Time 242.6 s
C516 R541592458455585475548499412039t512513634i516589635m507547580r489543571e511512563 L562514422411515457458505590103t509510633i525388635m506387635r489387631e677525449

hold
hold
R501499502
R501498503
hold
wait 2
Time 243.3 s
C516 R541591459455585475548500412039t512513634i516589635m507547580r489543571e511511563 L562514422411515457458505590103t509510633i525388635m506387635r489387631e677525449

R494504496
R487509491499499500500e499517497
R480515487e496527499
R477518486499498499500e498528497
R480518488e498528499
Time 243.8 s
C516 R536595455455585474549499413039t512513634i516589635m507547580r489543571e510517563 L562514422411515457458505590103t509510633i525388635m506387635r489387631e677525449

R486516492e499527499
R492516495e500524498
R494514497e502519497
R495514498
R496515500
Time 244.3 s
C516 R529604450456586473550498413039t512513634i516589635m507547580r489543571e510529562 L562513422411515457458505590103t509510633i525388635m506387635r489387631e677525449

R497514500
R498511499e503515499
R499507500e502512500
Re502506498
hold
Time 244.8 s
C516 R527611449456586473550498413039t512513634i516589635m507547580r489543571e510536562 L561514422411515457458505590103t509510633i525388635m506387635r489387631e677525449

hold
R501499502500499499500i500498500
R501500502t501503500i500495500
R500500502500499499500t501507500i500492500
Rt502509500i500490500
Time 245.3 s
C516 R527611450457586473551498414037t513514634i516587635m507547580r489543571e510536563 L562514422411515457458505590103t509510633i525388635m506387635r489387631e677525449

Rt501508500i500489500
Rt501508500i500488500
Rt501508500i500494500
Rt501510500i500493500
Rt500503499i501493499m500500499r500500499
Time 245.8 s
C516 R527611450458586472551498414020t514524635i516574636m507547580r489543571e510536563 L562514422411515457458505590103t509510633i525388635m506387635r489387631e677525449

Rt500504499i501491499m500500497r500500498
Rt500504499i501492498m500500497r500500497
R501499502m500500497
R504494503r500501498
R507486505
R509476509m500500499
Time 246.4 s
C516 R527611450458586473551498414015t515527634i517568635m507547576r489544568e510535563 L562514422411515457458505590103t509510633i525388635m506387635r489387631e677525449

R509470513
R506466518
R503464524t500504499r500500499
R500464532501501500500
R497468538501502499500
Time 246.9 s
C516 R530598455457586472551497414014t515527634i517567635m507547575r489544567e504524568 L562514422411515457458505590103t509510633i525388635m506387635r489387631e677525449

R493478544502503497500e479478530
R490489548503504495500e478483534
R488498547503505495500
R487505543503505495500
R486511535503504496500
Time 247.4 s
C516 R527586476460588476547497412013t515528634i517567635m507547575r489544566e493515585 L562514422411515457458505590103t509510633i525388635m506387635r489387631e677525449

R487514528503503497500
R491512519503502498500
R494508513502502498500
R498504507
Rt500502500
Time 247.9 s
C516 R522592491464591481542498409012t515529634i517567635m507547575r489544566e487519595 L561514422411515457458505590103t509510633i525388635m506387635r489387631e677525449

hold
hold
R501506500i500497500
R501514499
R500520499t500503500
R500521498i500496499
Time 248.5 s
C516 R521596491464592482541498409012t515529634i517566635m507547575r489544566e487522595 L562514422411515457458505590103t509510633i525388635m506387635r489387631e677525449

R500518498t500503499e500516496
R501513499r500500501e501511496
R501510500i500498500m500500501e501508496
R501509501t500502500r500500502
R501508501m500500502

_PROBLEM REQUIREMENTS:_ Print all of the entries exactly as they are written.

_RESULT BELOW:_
Time 242.6 s
C516 R541592458455585475548499412039t512513634i516589635m507547580r489543571e511512563 L562514422411515457458505590103t509510633i525388635m506387635r489387631e677525449

hold
hold
R501499502
R501498503
hold
wait 2
Time 243.3 s
C516 R541591459455585475548500412039t512513634i516589635m507547580r489543571e511511563 L562514422411515457458505590103t509510633i525388635m506387635r489387631e677525449

R494504496
R487509491499499500500e499517497
R480515487e496527499
R477518486499498499500e498528497
R480518488e498528499
Time 243.8 s
C516 R536595455455585474549499413039t512513634i516589635m507547580r489543571e510517563 L562514422411515457458505590103t509510633i525388635m506387635r489387631e677525449

R486516492e499527499
R492516495e500524498
R494514497e502519497
R495514498
R496515500
Time 244.3 s
C516 R529604450456586473550498413039t512513634i516589635m507547580r489543571e510529562 L562513422411515457458505590103t509510633i525388635m506387635r489387631e677525449

R497514500
R498511499e503515499
R499507500e502512500
Re502506498
hold
Time 244.8 s
C516 R527611449456586473550498413039t512513634i516589635m507547580r489543571e510536562 L561514422411515457458505590103t509510633i525388635m506387635r489387631e677525449

hold
R501499502500499499500i500498500
R501500502t501503500i500495500
R500500502500499499500t501507500i500492500
Rt502509500i500490500
Time 245.3 s
C516 R527611450457586473551498414037t513514634i516587635m507547580r489543571e510536563 L562514422411515457458505590103t509510633i525388635m506387635r489387631e677525449

Rt501508500i500489500
Rt501508500i500488500
Rt501508500i500494500
Rt501510500i500493500
Rt500503499i501493499m500500499r500500499
Time 245.8 s
C516 R527611450458586472551498414020t514524635i516574636m507547580r489543571e510536563 L562514422411515457458505590103t509510633i525388635m506387635r489387631e677525449

Rt500504499i501491499m500500497r500500498
Rt500504499i501492498m500500497r500500497
R501499502m500500497
R504494503r500501498
R507486505
R509476509m500500499
Time 246.4 s
C516 R527611450458586473551498414015t515527634i517568635m507547576r489544568e510535563 L562514422411515457458505590103t509510633i525388635m506387635r489387631e677525449

R509470513
R506466518
R503464524t500504499r500500499
R500464532501501500500
R497468538501502499500
Time 246.9 s
C516 R530598455457586472551497414014t515527634i517567635m507547575r489544567e504524568 L562514422411515457458505590103t509510633i525388635m506387635r489387631e677525449

R493478544502503497500e479478530
R490489548503504495500e478483534
R488498547503505495500
R487505543503505495500
R486511535503504496500
Time 247.4 s
C516 R527586476460588476547497412013t515528634i517567635m507547575r489544566e493515585 L562514422411515457458505590103t509510633i525388635m506387635r489387631e677525449

R487514528503503497500
R491512519503502498500
R494508513502502498500
R498504507
Rt500502500
Time 247.9 s
C516 R522592491464591481542498409012t515529634i517567635m507547575r489544566e487519595 L561514422411515457458505590103t509510633i525388635m506387635r489387631e677525449

hold
hold
R501506500i500497500
R501514499
R500520499t500503500
R500521498i500496499
Time 248.5 s
C516 R521596491464592482541498409012t515529634i517566635m507547575r489544566e487522595 L562514422411515457458505590103t509510633i525388635m506387635r489387631e677525449

R500518498t500503499e500516496
R501513499r500500501e501511496
R501510500i500498500m500500501e501508496
R501509501t500502500r500500502
R501508501m500500502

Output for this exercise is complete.